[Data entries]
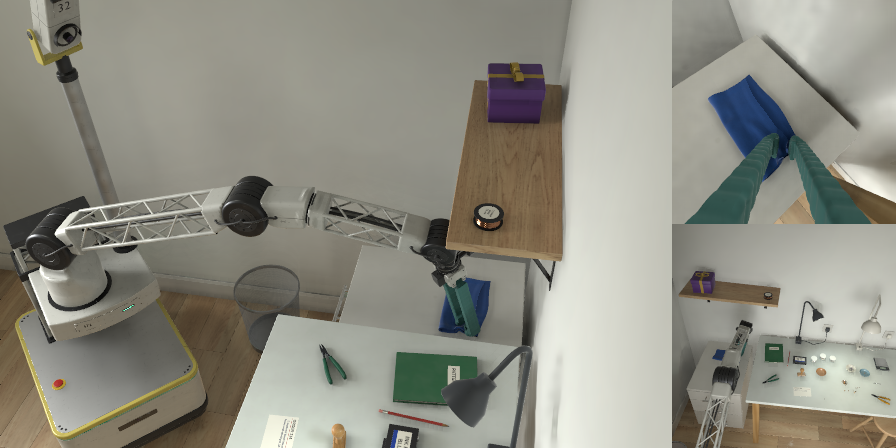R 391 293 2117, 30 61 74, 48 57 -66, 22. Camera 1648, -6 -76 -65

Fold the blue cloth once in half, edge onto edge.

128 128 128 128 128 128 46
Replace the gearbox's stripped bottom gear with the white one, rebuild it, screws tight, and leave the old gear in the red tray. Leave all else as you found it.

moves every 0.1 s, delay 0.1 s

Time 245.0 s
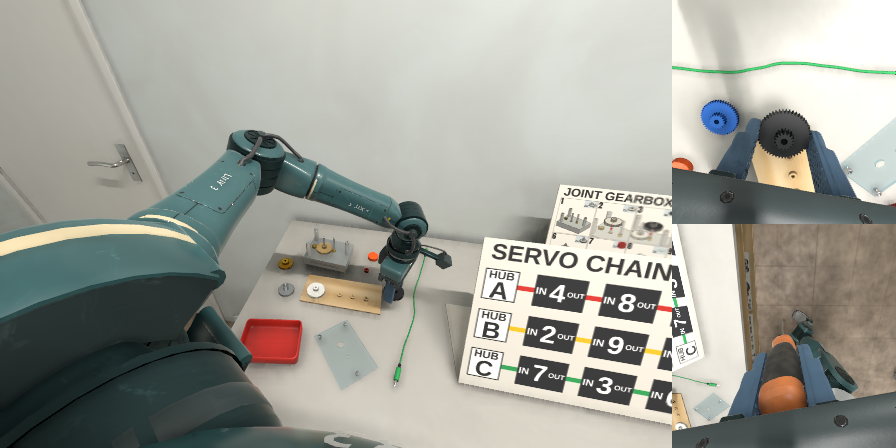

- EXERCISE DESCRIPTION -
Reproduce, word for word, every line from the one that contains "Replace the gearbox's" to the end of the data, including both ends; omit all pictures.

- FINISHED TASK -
Replace the gearbox's stripped bottom gear with the white one, rebuild it, screws tight, and leave the old gear in the red tray. Leave all else as you found it.

moves every 0.1 s, delay 0.1 s

Time 245.0 s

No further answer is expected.